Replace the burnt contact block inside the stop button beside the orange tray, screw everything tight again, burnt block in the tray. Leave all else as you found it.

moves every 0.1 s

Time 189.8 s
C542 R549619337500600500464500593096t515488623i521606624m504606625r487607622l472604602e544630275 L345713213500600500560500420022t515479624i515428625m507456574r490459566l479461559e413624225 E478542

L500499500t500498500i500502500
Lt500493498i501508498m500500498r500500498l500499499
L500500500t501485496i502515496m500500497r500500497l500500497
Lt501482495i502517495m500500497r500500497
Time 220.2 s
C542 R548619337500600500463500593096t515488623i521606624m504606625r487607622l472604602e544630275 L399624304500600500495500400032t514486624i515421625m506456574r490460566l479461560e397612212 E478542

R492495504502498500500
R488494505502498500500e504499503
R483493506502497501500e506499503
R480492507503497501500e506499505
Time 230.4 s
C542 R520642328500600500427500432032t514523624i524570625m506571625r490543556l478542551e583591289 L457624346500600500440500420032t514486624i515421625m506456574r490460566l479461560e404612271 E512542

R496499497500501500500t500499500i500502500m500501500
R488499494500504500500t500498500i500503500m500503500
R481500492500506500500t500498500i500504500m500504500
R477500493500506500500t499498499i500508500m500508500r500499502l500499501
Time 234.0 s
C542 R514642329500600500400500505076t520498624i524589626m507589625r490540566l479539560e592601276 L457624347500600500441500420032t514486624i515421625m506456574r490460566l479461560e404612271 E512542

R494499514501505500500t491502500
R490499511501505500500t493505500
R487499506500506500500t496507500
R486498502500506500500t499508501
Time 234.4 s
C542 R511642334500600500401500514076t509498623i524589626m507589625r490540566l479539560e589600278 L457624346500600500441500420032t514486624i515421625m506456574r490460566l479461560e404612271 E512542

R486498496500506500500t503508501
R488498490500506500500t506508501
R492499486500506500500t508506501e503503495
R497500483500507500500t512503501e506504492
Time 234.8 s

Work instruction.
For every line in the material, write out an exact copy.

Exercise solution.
Replace the burnt contact block inside the stop button beside the orange tray, screw everything tight again, burnt block in the tray. Leave all else as you found it.

moves every 0.1 s

Time 189.8 s
C542 R549619337500600500464500593096t515488623i521606624m504606625r487607622l472604602e544630275 L345713213500600500560500420022t515479624i515428625m507456574r490459566l479461559e413624225 E478542

L500499500t500498500i500502500
Lt500493498i501508498m500500498r500500498l500499499
L500500500t501485496i502515496m500500497r500500497l500500497
Lt501482495i502517495m500500497r500500497
Time 220.2 s
C542 R548619337500600500463500593096t515488623i521606624m504606625r487607622l472604602e544630275 L399624304500600500495500400032t514486624i515421625m506456574r490460566l479461560e397612212 E478542

R492495504502498500500
R488494505502498500500e504499503
R483493506502497501500e506499503
R480492507503497501500e506499505
Time 230.4 s
C542 R520642328500600500427500432032t514523624i524570625m506571625r490543556l478542551e583591289 L457624346500600500440500420032t514486624i515421625m506456574r490460566l479461560e404612271 E512542

R496499497500501500500t500499500i500502500m500501500
R488499494500504500500t500498500i500503500m500503500
R481500492500506500500t500498500i500504500m500504500
R477500493500506500500t499498499i500508500m500508500r500499502l500499501
Time 234.0 s
C542 R514642329500600500400500505076t520498624i524589626m507589625r490540566l479539560e592601276 L457624347500600500441500420032t514486624i515421625m506456574r490460566l479461560e404612271 E512542

R494499514501505500500t491502500
R490499511501505500500t493505500
R487499506500506500500t496507500
R486498502500506500500t499508501
Time 234.4 s
C542 R511642334500600500401500514076t509498623i524589626m507589625r490540566l479539560e589600278 L457624346500600500441500420032t514486624i515421625m506456574r490460566l479461560e404612271 E512542

R486498496500506500500t503508501
R488498490500506500500t506508501
R492499486500506500500t508506501e503503495
R497500483500507500500t512503501e506504492
Time 234.8 s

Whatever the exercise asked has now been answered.